Chemist Jixin Chen looked at the rapid spread of COVID-19 early in the pandemic and saw a new opportunity for his kinetics lab, where they study reaction rates.
When he first led the lab in the spring of 2021, undergraduates concluded that social regulations such as lockdowns, face masks, and social distancing were effective ways to slow the rate of spread of COVID. But they also discovered the limitations of the modelling, noting that large numbers of confirmed cases were not necessarily associated with an increasing rate of spread.
Students in the following lab wrote in a journal article regarding their experience that researchers should continue this work when infection and vaccination rates become significant.
And that’s exactly what happened. Students in the Spring 2022 lab extended the mathematical model to make predictions regarding the rate of spread of COVID-19 in the United States with mass vaccination.
They also ran the model for the state of Ohio through the fall of 2022, correctly predicting the surge in cases the state is seeing in late summer.

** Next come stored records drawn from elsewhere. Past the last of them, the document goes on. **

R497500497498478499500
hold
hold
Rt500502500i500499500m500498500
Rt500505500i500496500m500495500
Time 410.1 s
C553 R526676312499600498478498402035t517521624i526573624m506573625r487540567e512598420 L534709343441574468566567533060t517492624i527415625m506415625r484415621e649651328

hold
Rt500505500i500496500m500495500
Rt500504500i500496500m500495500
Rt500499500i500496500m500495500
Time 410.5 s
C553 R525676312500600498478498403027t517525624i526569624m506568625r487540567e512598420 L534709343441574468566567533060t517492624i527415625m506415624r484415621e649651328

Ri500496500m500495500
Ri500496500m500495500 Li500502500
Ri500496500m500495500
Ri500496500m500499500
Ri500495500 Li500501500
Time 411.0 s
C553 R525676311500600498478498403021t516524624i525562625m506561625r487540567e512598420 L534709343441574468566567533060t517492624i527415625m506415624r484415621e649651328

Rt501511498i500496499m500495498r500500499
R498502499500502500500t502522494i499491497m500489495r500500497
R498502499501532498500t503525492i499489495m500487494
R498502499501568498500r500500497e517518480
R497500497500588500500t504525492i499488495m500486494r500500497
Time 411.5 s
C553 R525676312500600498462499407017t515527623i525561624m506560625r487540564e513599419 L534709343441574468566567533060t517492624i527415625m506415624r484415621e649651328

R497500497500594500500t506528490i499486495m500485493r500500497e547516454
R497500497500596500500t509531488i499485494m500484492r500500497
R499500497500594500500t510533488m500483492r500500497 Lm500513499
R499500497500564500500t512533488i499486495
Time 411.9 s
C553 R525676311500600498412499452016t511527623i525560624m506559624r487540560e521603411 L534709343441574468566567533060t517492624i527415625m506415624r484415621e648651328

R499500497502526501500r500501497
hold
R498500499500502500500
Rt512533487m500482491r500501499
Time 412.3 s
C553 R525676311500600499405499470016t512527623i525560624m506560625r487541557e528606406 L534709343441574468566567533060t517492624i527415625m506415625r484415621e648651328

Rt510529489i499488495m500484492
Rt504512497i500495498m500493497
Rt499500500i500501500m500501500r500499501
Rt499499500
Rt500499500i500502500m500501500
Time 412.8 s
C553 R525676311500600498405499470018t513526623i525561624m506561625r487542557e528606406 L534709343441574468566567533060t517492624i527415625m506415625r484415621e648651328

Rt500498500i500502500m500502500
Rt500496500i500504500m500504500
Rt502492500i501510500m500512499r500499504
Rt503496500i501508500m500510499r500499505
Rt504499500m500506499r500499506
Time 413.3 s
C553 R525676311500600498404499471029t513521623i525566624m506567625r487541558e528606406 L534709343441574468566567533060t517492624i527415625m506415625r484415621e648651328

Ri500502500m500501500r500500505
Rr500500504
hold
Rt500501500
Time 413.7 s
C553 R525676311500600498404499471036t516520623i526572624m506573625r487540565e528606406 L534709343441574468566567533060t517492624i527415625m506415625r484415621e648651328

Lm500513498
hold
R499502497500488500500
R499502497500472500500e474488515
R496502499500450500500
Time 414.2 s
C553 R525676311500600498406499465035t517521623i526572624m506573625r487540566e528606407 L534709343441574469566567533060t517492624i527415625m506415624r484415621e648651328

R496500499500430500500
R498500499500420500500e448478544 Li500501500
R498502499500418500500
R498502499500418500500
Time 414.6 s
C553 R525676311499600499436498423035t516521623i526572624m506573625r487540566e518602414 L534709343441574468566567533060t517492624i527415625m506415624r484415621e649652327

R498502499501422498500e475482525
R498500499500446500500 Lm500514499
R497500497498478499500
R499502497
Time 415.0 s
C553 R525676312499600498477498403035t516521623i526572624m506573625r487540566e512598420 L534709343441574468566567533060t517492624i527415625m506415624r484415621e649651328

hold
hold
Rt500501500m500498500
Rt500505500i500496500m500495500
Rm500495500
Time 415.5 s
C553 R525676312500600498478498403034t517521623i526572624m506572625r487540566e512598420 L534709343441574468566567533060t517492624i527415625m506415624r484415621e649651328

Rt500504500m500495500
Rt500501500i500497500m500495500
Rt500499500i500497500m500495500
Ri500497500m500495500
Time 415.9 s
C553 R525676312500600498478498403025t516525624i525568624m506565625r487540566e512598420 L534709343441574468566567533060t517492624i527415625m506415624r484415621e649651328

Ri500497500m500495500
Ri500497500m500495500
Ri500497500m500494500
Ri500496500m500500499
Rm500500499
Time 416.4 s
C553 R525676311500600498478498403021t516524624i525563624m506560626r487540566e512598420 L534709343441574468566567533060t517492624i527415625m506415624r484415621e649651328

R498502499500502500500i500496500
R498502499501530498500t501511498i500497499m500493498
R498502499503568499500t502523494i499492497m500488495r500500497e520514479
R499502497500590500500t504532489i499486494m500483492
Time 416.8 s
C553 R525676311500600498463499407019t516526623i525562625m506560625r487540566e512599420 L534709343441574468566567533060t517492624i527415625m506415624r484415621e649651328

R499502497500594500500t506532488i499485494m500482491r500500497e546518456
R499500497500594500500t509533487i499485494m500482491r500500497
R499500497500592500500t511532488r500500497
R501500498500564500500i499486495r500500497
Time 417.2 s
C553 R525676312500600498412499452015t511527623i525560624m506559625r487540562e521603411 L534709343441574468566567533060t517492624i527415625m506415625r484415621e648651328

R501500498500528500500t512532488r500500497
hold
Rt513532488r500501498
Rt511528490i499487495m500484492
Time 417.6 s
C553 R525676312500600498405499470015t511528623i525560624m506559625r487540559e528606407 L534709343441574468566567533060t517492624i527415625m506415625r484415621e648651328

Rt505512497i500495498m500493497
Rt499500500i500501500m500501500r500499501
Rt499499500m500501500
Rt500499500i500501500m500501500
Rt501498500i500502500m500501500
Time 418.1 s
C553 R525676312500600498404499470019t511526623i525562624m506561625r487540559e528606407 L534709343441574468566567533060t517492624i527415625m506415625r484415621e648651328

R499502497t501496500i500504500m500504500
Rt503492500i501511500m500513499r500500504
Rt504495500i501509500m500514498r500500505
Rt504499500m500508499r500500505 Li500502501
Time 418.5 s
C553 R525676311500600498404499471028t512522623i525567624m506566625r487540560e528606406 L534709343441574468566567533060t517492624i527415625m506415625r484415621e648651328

The second group of lab students also wrote down their lab experiment, this time seeing it published in the Journal of Chemical Education. All the students left the laboratory with the required conditions fulfilled. But they might also add several lines to their resume – for modeling software experience, data analysis skills, and publication in a journal.
In the spring of 2021, when the world moved away, the use of the COVID model allowed Chen’s students to work on their own computers with publicly available data and software.
It worked so well that the undergraduate students submitted a journal article regarding their experience, noting: “The viral spread model is complicated but parameters, such as its reproduction number, Rt, can be estimated with the model. susceptible, infectious or recovered. COVID-19 data for many states and countries is widely available online. This offers students the possibility of remotely analyzing its propagation kinetics.
Chen noted that COVID modeling offered an advantage when it came to explaining the steady-state approximation for some models in the textbook. Students noted that they had benefited from exploring the simulation feature of commonly used Excel software.
“The most surprising and fun thing for me was how accessible research can be. We only used resources and data from free websites, but from there we were able to go deeper and dive into something so relevant to today’s society,” said Emma Lintelman, a rising senior chemistry major with a minor in biological sciences at the College of Arts & Sciences.
In the spring of 2022, Chen and his students took numerical simulation of kinetics and regression modeling even further.
“The first time we used this approach, students were able to apply kinetic techniques learned in physical chemistry to analyze a real-life problem in progress in a distance learning environment,” Chen said. “This year, another group of undergraduate students led by graduate students Dylan Smith and Tharushi Ambagaspitiya did the same practice and extended the mathematical model to predict the spread of COVID-19 in the United States with mass vaccination. . »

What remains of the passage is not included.